PATIENTS AND METHODS: A database search of patients treated at a single Institution was used to identify patients with histologically-confirmed ACC. Patient, tumor, and treatment characteristics were examined via review of medical records.
RESULTS: Overall survival of 70 patients identified at 5, 10, and 15 years was 80.4%, 61.3%, and 29.4%, respectively. Disease recurrence was seen in 31.9%; of these, 72.7% developed distant metastasis. Older age, higher stage, skull base involvement, positive margins, and metastatic disease, but not local recurrence, predicted a worse overall survival.

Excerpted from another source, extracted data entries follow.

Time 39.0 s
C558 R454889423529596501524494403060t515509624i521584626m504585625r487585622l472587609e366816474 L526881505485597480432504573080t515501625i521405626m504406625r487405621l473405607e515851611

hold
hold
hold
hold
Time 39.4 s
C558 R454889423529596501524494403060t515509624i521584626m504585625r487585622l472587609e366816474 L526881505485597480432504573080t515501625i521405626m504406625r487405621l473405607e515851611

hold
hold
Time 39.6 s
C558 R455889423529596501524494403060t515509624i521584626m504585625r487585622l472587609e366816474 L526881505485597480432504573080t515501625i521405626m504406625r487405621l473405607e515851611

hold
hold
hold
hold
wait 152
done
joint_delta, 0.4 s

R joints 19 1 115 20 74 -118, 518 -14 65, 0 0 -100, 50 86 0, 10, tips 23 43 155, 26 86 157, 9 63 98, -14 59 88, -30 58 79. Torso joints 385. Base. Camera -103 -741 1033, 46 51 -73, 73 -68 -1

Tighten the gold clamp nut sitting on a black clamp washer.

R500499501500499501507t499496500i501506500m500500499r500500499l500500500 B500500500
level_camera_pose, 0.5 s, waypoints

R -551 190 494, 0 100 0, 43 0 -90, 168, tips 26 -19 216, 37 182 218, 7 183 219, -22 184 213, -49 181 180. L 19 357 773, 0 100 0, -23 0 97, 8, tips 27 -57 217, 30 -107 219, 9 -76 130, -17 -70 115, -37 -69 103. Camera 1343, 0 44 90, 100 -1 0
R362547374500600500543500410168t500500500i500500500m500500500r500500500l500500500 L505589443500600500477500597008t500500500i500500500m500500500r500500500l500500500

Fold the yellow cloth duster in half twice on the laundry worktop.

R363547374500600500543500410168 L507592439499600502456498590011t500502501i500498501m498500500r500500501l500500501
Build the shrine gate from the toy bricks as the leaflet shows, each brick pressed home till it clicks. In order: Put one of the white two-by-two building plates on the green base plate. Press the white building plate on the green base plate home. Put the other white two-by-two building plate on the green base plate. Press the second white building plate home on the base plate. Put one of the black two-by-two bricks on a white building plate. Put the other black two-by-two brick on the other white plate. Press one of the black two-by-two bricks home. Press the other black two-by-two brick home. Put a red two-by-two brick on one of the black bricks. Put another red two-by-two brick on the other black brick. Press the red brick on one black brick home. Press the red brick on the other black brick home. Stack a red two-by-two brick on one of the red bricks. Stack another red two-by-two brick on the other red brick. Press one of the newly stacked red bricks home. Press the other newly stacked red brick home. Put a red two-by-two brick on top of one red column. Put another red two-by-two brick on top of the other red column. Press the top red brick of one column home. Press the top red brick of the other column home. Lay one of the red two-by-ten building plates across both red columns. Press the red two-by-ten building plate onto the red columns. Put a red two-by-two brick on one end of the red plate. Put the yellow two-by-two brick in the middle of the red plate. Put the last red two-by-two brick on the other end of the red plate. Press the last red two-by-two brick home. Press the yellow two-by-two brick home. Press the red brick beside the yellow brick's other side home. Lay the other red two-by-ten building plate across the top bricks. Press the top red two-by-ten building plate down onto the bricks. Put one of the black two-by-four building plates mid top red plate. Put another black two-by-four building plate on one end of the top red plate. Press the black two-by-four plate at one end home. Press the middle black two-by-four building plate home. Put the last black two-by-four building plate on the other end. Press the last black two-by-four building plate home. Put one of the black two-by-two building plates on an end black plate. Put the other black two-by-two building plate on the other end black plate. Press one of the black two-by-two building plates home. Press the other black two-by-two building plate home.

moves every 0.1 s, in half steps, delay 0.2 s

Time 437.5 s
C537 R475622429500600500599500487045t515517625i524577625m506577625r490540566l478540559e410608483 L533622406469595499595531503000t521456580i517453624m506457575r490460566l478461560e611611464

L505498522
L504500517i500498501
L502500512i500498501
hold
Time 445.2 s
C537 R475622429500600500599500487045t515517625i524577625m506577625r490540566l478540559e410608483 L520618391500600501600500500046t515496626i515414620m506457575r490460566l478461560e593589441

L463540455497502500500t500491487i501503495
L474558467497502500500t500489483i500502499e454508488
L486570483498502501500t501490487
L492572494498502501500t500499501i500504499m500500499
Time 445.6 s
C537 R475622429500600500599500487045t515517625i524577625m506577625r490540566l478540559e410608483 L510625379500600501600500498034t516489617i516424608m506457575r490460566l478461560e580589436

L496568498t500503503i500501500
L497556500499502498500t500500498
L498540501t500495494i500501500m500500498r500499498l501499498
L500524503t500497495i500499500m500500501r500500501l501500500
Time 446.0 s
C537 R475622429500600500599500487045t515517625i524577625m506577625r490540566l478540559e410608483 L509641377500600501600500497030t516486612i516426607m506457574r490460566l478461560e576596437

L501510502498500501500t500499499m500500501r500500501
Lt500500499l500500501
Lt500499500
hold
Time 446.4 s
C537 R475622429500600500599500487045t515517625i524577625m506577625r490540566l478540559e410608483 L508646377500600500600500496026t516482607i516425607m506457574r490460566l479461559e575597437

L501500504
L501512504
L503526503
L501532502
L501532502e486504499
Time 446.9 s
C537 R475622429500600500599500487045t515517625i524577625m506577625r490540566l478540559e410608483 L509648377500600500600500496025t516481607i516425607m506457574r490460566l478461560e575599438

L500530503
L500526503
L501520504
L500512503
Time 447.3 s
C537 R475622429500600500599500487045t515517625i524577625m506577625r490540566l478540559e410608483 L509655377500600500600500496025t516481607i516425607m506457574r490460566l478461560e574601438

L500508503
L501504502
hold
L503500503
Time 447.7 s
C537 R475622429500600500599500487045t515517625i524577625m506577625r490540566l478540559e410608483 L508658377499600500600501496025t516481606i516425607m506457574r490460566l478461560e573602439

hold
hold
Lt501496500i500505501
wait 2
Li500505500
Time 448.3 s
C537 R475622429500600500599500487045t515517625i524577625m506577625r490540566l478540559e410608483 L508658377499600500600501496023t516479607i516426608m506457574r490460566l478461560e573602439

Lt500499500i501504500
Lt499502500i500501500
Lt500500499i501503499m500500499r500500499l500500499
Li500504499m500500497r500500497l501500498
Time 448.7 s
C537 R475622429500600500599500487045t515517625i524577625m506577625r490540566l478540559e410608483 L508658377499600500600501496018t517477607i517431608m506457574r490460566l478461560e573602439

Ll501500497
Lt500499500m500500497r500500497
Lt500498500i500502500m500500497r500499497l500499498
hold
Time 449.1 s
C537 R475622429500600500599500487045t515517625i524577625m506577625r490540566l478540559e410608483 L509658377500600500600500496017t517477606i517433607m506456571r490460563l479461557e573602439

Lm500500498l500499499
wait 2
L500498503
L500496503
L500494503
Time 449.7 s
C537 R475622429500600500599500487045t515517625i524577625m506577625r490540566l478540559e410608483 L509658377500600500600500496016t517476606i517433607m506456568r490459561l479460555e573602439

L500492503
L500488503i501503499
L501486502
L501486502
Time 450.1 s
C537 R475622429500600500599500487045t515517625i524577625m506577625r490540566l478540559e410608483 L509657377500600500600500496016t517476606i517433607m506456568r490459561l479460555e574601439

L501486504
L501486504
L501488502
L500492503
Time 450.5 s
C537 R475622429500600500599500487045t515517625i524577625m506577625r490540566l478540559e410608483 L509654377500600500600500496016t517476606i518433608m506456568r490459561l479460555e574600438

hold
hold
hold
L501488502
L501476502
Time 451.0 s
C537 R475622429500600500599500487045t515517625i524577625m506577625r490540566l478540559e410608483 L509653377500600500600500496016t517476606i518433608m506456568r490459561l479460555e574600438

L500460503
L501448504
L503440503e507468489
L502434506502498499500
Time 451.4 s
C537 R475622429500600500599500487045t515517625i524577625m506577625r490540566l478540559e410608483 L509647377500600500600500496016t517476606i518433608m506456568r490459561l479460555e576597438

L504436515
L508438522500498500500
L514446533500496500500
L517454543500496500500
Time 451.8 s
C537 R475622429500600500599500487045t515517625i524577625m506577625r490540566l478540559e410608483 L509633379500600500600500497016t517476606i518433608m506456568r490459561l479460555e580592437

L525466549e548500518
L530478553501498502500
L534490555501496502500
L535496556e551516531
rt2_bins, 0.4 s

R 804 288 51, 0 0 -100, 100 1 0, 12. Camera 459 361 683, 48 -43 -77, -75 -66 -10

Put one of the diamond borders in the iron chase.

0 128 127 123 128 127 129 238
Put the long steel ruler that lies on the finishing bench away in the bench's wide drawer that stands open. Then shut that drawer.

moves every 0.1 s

Higher stage and skull base disease were also associated with shorter disease-free survival. While lung metastasis was the most common, vertebral metastasis was associated with poorer survival.
CONCLUSION: Disease stage, positive margins, skull base involvement, perineural invasion, time to recurrence, and location of metastasis, but not nodal involvement, could serve as poor prognostic factors in ACC.